Pieksen tut nicht weh, hilft aber Menschenleben zu retten

Gebrazhofen (gs) – Blutspenden heißt Leben retten. Aus diesem Grund sind am Mittwoch 237 Personen zur Blutspende-Aktion des DRK-Ortsvereins Leutkirch in die Turn- und Festhalle nach Gebrazhofen gekommen. Die Anzahl der Erstspender gestaltete sich gegenüber dem Vorjahr stark rückläufig. Von den Erschienen, mussten 19 Personen aus verschiedenen Gründen eine Absage an der Aktion erteilt werden. Somit konnte der Ortsverein Leutkirch, der vom Partner Gebrazhofen unterstützt wurde, 218 Konserven in die Blutspende-Zentrale nach Ulm senden. Unter den Freiwilligen haben sich beim Frühjahrs-Termin leider nur acht Erstspender befunden – im Vorjahr sind es immerhin 17 gewesen.

„Ich finde schade, dass nur acht Erstspender gekommen sind, da wir stets die Hoffnung haben, dass aus den Erstspendern, Mehrfachspender werden“, bedauerte Floribert Föhr, stellvertretender Vorsitzender des DRK-Ortsvereins Leutkirch, der sich bei allen Teilnehmenden bedankt.Erfreulicherweise kamen zum Termin viele treue Spender, die knappe 100 oder sogar über 100 Blutspenden nachweisen können. Darunter befand sich auch Gabi Gohr aus Leutkirch: „Heute habe ich meinen 98. Blutspende-Termin. Jetzt muss ich mich beeilen, dass ich den Hundertsten auch noch schaffe. Wenn alles klappt, mache ich das bei der Blutspende-Aktion in Seibranz“. Ilka Beckers aus Gebrazhofen spendete am Mittwoch, bereits zum 91. Mal ihren roten Saft. „Ich komme seit vielen Jahren, da man selber ja nie weiß, wie man irgendwann mal drankommt.

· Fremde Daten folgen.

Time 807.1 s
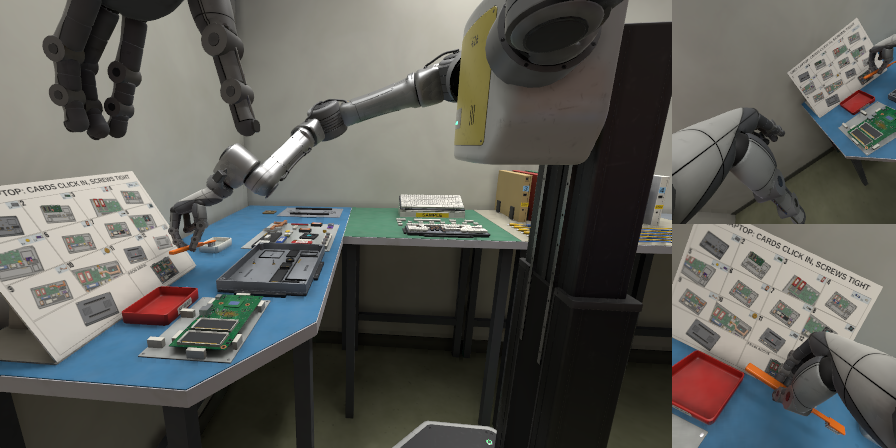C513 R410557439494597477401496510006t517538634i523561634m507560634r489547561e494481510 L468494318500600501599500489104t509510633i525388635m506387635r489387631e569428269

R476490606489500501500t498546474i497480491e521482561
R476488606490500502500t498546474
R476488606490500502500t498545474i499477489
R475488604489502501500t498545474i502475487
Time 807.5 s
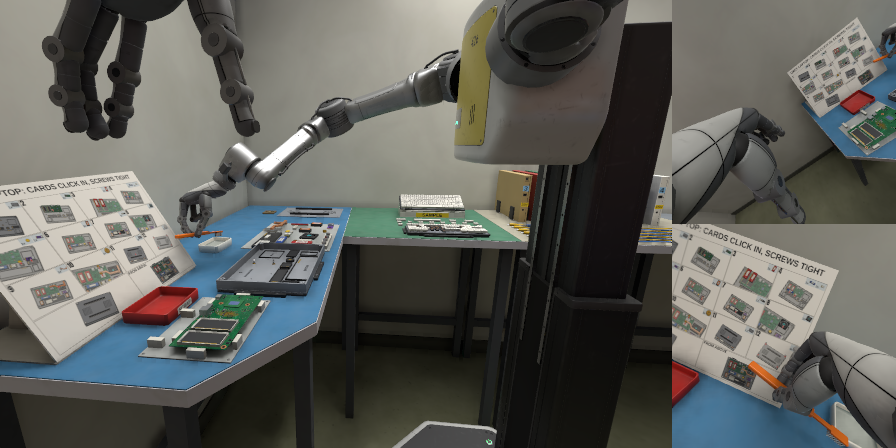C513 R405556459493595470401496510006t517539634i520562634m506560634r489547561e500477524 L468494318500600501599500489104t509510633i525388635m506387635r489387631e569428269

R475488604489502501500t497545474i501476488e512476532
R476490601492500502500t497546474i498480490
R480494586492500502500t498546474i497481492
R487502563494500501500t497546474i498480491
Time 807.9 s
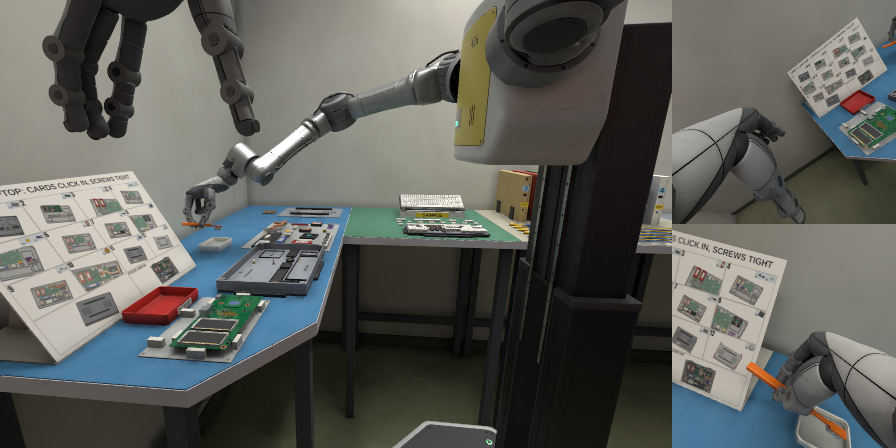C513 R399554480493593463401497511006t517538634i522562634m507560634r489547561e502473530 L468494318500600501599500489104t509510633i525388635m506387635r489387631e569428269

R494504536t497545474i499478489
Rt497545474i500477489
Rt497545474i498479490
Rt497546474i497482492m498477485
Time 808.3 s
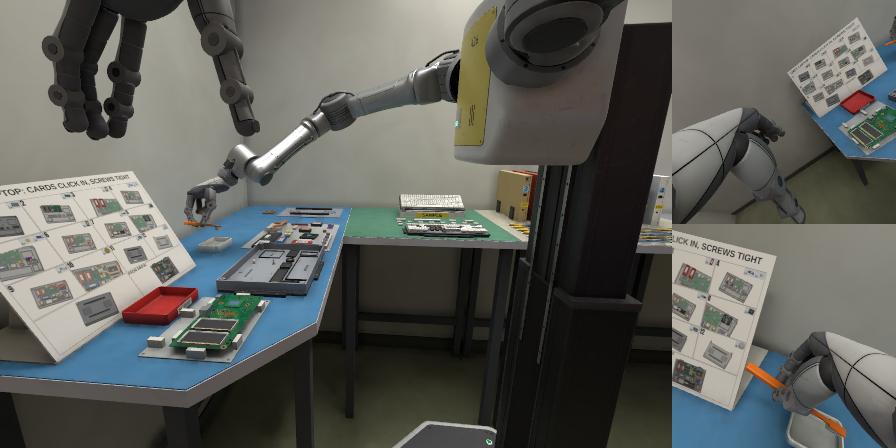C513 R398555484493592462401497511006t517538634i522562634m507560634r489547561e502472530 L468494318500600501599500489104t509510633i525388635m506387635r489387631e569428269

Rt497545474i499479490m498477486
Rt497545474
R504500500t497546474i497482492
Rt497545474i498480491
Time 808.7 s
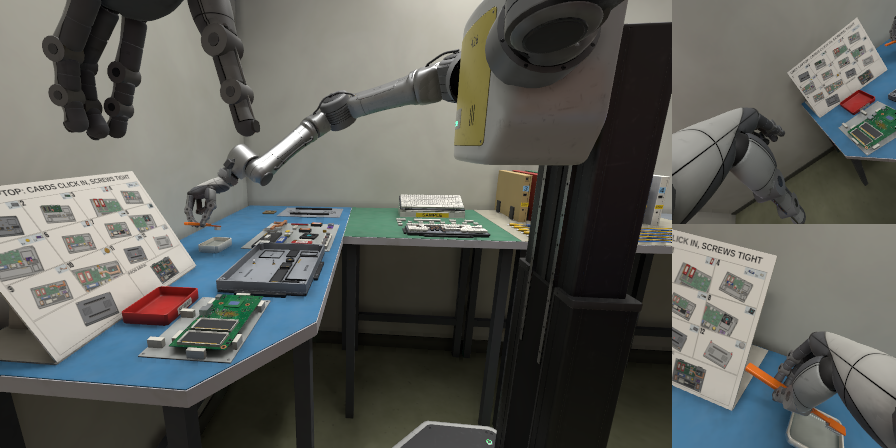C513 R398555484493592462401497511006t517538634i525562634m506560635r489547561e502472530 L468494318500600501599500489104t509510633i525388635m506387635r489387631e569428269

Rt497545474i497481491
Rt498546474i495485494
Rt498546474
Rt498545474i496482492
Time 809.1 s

Allerdings werde ich aus Altersgründen meine 100. Blutspende nicht mehr hinbekommen. Ich mache jedoch noch solange weiter, wie es geht“. Mehrfachspender dürfen generell bis zu einem Alter von 73 Jahren Blut spenden. Georg Klein aus Leutkirch, der im Gegensatz zu den genannten Damen, zwar erst auf 46. Blutspenden zurückblicken kann erklärte: „Das ist immer wieder eine gute Gelegenheit, Gutes für die Allgemeinheit zu tun. Außerdem freue ich mich jedes Mal in Gebrazhofen auf den leckeren Wurstsalat. Und außerdem tut der Piekser nicht weh“. Für den reibungslosten Ablauf der Veranstaltung sorgten etwa 25 freiwillige Helfer des DRK-Ortsvereins Leutkirch. Mitorgansiert und abgewickelt wurde der Termin von Willi Löchle und seiner Frau Marlies, die sich Beide bereits seit über 20 Jahren für diese gute Sache einsetzen. Insgesamt zehn Mitglieder sowie vier Ärzte der Blutspende-Zentrale in Ulm sorgten sich um das Wohl der Freiwilligen.

Info: Die nächsten Blutspende-Termine in der Region finden am Freitag, 29. März in Kißlegg sowie am Dienstag, 2. April in Aitrach statt.

Bildunterschrift: Der Leutkircher Georg Klein spendet am Mittwoch in der Turn- und Festhalle in Gebrazhofen bereits zum 46. Mal sein Blut. Betreut wird er von Entnahmeschwester Angela Lange von der Blutspende-Zentrale Ulm.